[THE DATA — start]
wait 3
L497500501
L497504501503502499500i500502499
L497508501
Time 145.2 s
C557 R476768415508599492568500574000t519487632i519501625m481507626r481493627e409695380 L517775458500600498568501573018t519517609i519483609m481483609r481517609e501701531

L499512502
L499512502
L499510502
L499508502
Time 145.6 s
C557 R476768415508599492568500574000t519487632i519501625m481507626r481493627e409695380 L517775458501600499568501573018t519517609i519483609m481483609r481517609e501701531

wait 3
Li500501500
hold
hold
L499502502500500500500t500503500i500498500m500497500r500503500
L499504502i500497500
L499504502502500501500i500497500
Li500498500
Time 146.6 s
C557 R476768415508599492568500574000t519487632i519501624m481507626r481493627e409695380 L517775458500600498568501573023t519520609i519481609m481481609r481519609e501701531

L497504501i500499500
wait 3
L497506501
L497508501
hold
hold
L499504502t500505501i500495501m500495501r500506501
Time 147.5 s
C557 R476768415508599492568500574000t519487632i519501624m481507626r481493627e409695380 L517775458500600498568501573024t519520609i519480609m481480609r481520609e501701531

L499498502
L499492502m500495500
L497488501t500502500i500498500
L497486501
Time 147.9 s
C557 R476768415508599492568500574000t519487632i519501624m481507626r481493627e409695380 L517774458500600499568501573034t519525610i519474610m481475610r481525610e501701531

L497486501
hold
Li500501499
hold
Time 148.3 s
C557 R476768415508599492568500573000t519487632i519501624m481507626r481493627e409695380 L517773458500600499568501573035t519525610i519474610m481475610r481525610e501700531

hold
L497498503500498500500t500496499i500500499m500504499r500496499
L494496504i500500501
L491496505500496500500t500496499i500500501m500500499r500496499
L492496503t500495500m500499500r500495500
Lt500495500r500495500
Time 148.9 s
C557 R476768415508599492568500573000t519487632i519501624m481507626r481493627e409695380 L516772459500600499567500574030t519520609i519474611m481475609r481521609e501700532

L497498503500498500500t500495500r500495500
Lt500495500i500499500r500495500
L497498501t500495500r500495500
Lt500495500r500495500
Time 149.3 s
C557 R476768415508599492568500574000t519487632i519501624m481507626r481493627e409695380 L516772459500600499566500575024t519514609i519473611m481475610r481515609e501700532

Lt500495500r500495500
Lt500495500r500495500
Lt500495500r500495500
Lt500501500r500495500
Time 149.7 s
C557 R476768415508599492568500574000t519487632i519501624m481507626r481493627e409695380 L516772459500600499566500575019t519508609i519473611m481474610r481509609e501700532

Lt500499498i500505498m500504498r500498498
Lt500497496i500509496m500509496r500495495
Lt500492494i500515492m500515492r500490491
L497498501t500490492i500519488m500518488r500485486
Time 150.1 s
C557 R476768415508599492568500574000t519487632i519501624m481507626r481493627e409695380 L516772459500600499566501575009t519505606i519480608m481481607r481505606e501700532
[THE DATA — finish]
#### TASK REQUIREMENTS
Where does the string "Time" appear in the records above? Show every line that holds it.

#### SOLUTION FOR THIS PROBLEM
Time 145.2 s
Time 145.6 s
Time 146.6 s
Time 147.5 s
Time 147.9 s
Time 148.3 s
Time 148.9 s
Time 149.3 s
Time 149.7 s
Time 150.1 s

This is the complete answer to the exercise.